Generic Marketing Services, Inc. (“Generic Marketing Services”) was incorporated on July 19, 2007 under the laws of the State of Nevada.  The company was incorporated as a subsidiary of Basic Services, Inc. (“Basic Services”), a Nevada corporation.   On December 31, 2007, Basic Services decided to spin off its subsidiary.  On October 8, 2008, Generic Marketing Services filed a Certificate of Amendment to its Articles of Incorporation with the Nevada Secretary of State to change its corporate name from Generic Marketing Services, Inc. to “Total Nutraceutical Solutions, Inc.” (“TNS” or the “Company”).  The Company engages in the distribution of organic nutraceutical products in the United States of America.

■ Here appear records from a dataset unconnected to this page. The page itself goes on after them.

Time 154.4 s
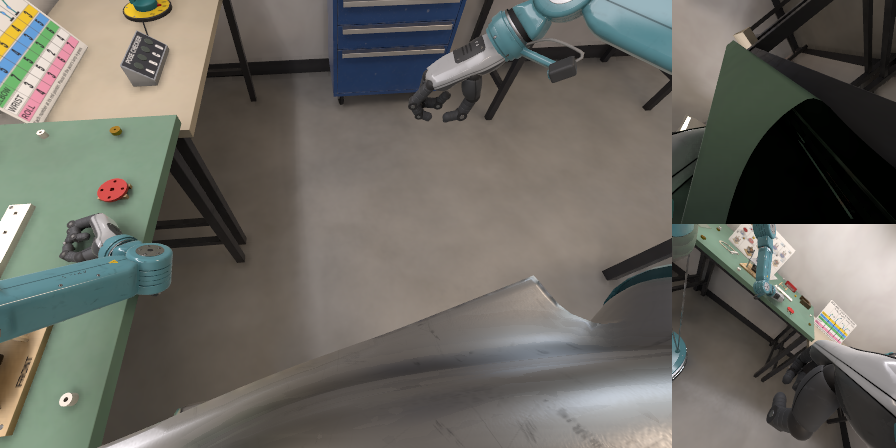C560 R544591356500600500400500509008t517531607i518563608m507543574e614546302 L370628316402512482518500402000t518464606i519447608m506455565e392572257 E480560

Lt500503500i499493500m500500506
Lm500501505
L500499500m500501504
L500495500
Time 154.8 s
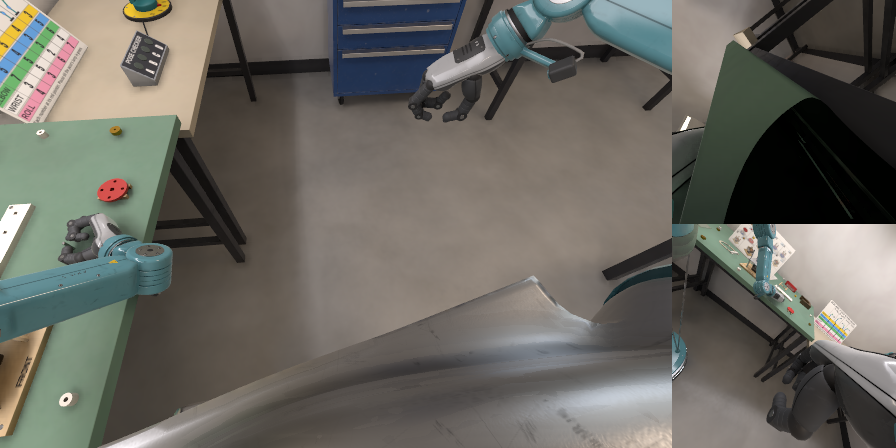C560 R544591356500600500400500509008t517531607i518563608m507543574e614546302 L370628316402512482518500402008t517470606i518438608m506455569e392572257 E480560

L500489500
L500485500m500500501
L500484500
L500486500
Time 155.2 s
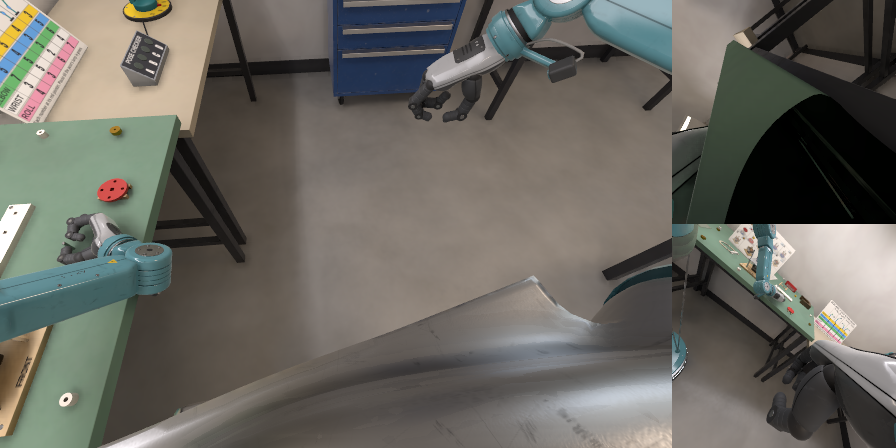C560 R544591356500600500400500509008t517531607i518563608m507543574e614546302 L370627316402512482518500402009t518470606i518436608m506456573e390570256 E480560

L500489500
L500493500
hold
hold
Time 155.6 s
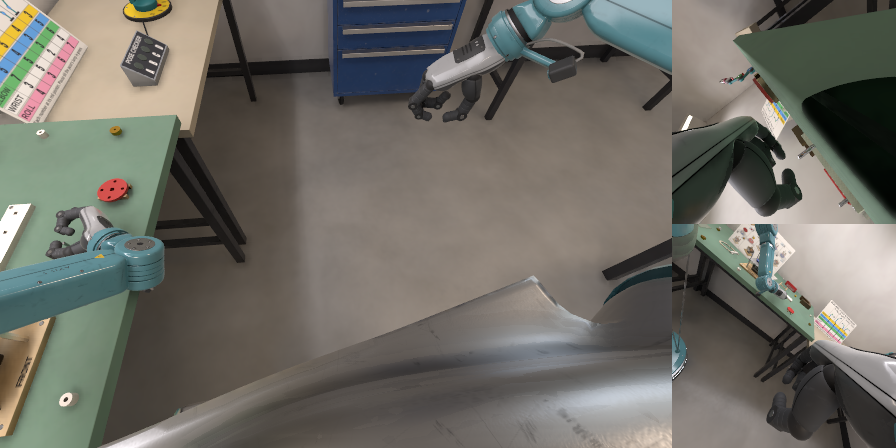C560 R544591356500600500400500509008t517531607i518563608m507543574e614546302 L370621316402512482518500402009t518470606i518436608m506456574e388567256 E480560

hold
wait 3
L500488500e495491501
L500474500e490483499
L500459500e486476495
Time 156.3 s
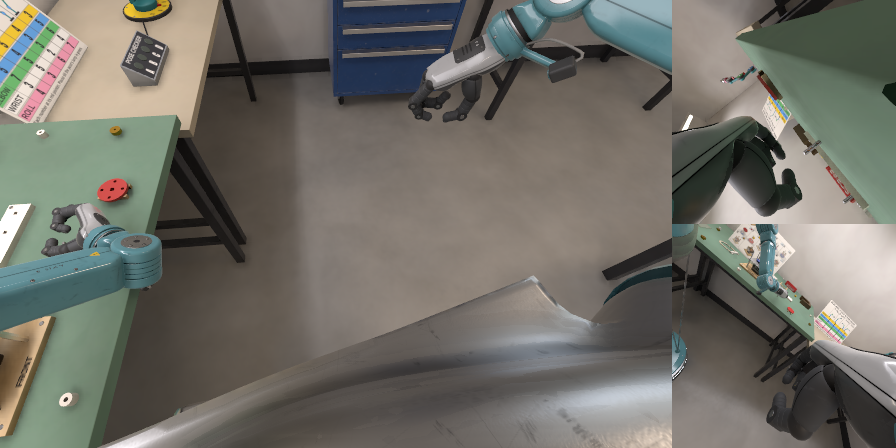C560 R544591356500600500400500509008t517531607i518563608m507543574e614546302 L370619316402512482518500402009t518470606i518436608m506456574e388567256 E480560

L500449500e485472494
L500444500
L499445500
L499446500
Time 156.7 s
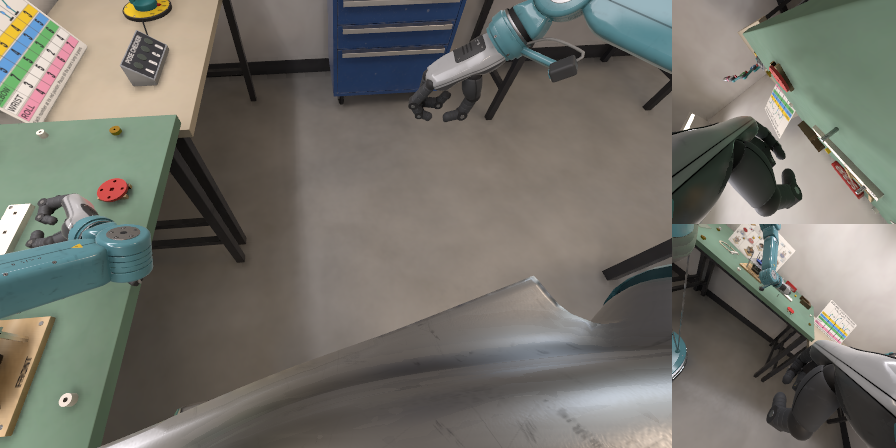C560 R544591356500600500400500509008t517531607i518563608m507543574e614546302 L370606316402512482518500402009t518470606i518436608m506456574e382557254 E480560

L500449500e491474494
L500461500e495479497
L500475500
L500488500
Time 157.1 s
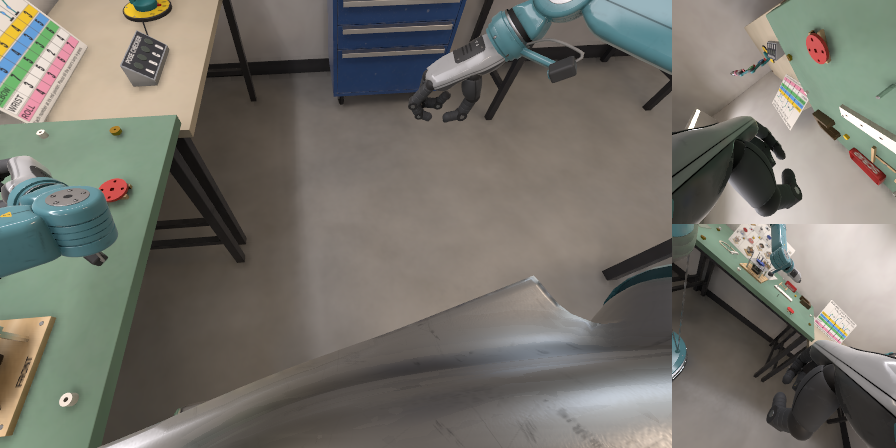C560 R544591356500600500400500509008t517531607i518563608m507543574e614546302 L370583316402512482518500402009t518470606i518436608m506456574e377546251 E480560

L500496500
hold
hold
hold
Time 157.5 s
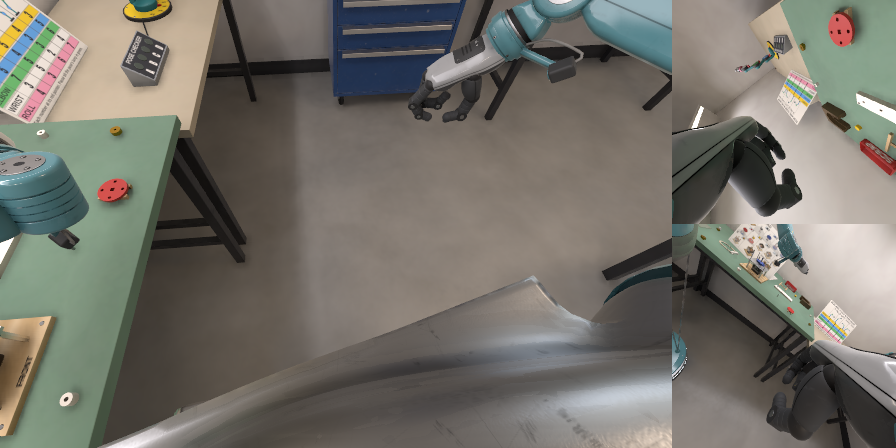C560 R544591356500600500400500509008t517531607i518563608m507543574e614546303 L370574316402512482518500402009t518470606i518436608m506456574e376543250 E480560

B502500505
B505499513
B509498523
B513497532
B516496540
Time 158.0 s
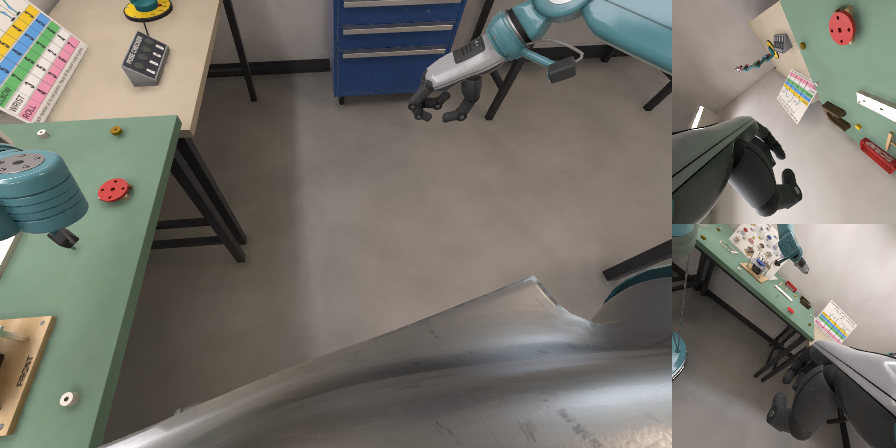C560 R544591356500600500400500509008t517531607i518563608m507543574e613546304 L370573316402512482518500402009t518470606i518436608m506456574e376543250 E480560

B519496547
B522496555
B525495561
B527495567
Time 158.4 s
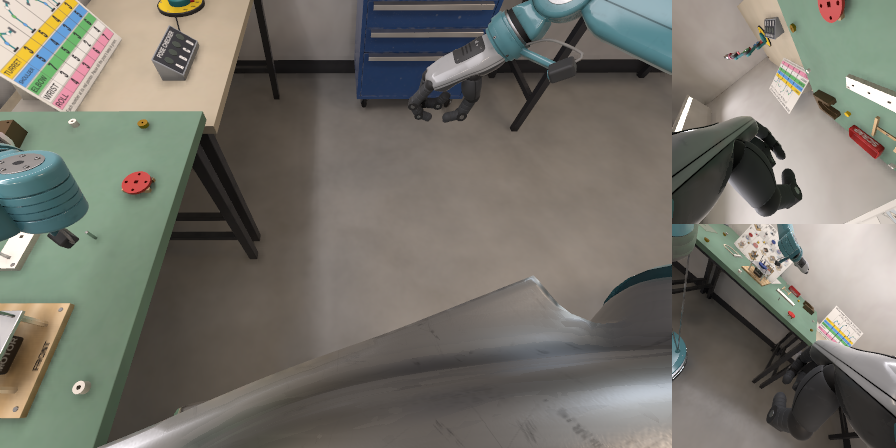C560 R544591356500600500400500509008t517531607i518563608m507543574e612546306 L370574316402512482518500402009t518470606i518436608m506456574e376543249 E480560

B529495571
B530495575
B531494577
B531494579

Formation of a joint venture


On March 26, 2010 the Company entered into a Profit Sharing Agreement or Direct Marketing Affiliates Project (DMAP) with American Charter & Marketing LLC (ACM) and Delta Group Investments Limited (DGI), with the primary focus of undertaking a direct mail marketing campaign designed to sell nutraceutical products developed and manufactured by the Company.  The Company will act as Managing Affiliate.  DGI will provide $300,000 in the form of a loan, as starting capital for the project (see Note 5), which is guaranteed by the Company.   The financial results of the DMAP are consolidated into these financial statements.  The net profits of the DMAP project will be shared with 25% going to the Company, 25% to DGI, 25% to ACM and 25% as a return on the initial loan.  The DMAP project is to be in effect for three (3) years from date of execution.  The DMAP agreement contains an option to convert profits into shares of the Company’s restricted common stock.  Certain administrative expenses incurred by the Company were reimbursed by the DMAP and are classified on the Consolidated Statement of Operations as administrative expenses.  The amount of reimbursed expenses was approximately $2,000 for the three months ending September 30, 2010 and $14,000 for the nine months ending September 30, 2010.  This agreement is accounted for in accordance with Topic 525.


NOTE 2 - SUMMARY OF SIGNIFICANT ACCOUNTING POLICIES


Basis of presentation


The accompanying consolidated unaudited interim financial statements and related notes have been prepared in accordance with accounting principles generally accepted in the United States of America (“U.S. GAAP”) for interim financial information, and with the rules and regulations of the United States Securities and Exchange Commission (“SEC”) to Form 10-Q and Article 8 of Regulation S-X.  Accordingly, they do not include all of the information and footnotes required by U.S. GAAP for complete financial statements.  The unaudited interim financial statements furnished reflect all adjustments (consisting of normal recurring accruals) which are, in the opinion of management, necessary to a fair statement of the results for the interim periods presented.  Unaudited interim results are not necessarily indicative of the results for the full year.  These unaudited interim financial statements should be read in conjunction with the financial statements of the Company for the year ended December 31, 2009 and notes thereto contained in the information as part of the Company’s Annual Report on Form 10-K filed with the SEC on April 15, 2010.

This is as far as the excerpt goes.